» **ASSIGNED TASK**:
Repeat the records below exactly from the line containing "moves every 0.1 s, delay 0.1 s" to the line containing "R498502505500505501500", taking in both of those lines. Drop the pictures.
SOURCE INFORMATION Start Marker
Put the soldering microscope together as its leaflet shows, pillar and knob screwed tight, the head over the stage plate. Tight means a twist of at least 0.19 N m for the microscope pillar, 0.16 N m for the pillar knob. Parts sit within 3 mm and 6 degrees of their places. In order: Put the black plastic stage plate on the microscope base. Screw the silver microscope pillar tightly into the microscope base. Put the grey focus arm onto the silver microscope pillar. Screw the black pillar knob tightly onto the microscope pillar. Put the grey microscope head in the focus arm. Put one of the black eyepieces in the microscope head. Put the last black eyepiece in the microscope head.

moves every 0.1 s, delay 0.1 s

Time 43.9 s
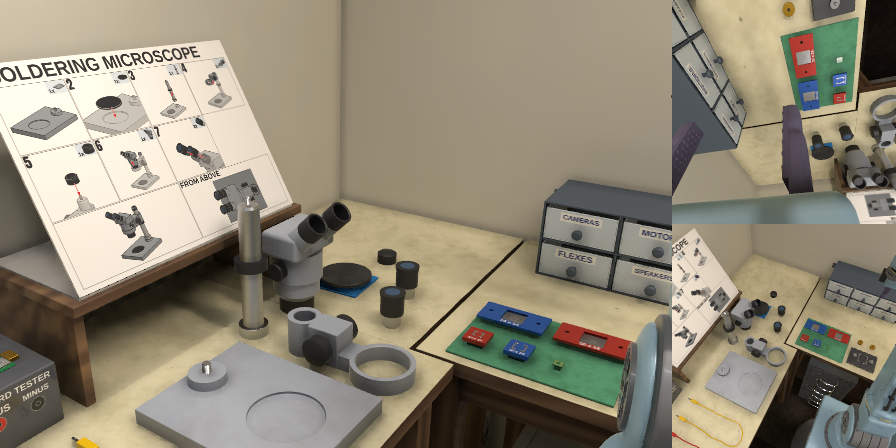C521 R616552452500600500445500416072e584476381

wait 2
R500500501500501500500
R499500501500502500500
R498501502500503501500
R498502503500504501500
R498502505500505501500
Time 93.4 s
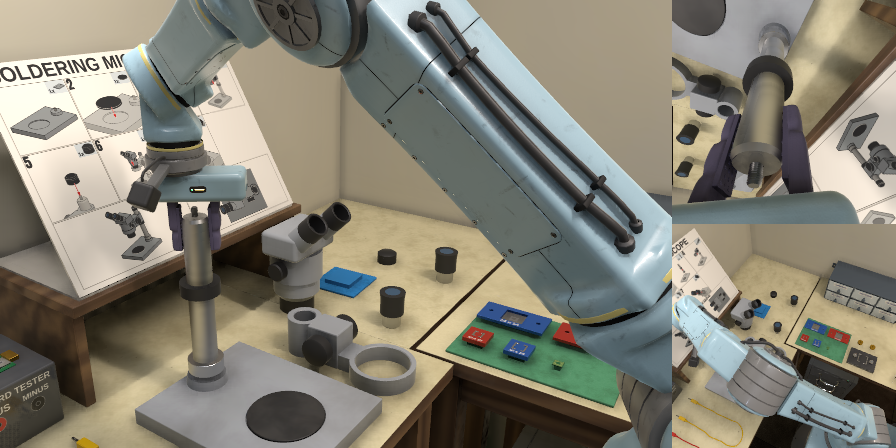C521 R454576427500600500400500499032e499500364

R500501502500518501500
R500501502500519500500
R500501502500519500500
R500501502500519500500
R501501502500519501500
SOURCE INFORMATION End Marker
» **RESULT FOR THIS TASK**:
moves every 0.1 s, delay 0.1 s

Time 43.9 s
C521 R616552452500600500445500416072e584476381

wait 2
R500500501500501500500
R499500501500502500500
R498501502500503501500
R498502503500504501500
R498502505500505501500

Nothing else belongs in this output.